School Interrupted

October 22, 2010
By , Beverly Hills, CA
In my sophomore year of High School life crumbled around me. My parents separated in a bitter dispute, my older sister was sent to rehab for chronic drug and behavioral issues, and I was yanked out of the only High School I knew.
The school was my safe haven. An institution I loved attending. I welcomed the small class sizes, which provided an opportunity for more intimate relationships with my professors. My circle of friends was my safety net; always accepting of my family drama and providing support for tumultuous times. School was the one place I could sink myself into my studies and forget about the problems plaguing my home life.
But in 11th grade that all changed.
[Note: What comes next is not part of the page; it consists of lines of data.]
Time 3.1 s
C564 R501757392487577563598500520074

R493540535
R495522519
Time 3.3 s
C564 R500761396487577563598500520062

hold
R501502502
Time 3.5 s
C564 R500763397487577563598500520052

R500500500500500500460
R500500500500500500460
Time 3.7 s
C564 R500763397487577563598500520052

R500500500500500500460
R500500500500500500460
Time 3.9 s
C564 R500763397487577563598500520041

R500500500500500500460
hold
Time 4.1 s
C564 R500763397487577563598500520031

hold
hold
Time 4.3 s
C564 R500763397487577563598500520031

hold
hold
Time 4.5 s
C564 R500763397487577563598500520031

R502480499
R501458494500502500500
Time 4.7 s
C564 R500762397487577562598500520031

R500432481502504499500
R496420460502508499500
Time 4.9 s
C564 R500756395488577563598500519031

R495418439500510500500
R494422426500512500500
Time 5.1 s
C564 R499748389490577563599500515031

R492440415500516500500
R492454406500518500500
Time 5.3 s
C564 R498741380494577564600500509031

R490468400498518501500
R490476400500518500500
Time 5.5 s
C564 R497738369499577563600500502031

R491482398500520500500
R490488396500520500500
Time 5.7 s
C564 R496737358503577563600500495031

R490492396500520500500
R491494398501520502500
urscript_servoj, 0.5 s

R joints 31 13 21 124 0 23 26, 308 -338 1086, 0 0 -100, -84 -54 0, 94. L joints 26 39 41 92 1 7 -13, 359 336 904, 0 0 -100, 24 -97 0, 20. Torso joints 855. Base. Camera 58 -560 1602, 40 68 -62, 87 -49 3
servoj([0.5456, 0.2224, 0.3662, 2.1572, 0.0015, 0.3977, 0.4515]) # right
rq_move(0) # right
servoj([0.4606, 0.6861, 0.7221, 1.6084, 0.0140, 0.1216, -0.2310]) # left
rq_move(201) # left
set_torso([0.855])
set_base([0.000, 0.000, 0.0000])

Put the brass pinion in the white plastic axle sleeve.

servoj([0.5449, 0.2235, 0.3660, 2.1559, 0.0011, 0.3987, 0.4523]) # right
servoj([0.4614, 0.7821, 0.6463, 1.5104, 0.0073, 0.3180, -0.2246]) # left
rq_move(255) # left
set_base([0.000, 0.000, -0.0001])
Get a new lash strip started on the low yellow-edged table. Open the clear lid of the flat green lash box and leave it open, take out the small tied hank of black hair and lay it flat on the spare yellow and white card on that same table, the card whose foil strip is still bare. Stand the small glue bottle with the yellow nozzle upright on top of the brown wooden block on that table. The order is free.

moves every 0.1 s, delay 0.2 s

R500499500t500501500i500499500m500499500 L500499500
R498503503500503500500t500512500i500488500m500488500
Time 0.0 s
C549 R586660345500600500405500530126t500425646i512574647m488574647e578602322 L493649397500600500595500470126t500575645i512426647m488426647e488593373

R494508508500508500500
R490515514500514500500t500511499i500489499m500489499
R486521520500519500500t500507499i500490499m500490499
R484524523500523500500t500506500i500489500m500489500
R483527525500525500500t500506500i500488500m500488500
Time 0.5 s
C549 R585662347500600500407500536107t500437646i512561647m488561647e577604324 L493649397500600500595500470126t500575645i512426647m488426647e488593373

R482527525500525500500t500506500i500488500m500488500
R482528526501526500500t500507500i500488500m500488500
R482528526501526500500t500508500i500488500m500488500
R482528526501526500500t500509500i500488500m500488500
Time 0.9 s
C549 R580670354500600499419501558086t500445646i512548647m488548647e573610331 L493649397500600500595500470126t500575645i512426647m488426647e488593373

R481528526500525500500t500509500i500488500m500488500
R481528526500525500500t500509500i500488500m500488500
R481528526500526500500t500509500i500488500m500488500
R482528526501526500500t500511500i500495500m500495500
I was abruptly uprooted from the only high school I had known and transferred to the local public school. My parents could no longer afford to finance my private education. I went from a school with 400 students, 12 pupils per class to a 2,500-student body with 30 plus students per class.
It was not a smooth transition. It was emotional and painful to be transferred to a new High School at such a trying time in my life. I didn’t know if I would succeed both academically and emotionally. The pressures of being a 16 year old teenager coupled with my parent’s marriage crumbling and having to maneuver a new school, at times felt overwhelming for me.
Now as a senior I look back at the past three years and feel proud of what I have accomplished. I not only began to segue nicely into my new school, I succeeded well in the classroom and made new friends. Being confronted with a challenging situation may seem intolerable at the moment, but I learned that with hard work, commitment and a strong support system, I was able to whether this school transition. I may even be a stronger person having had the experience, than had I not had to struggle with this change.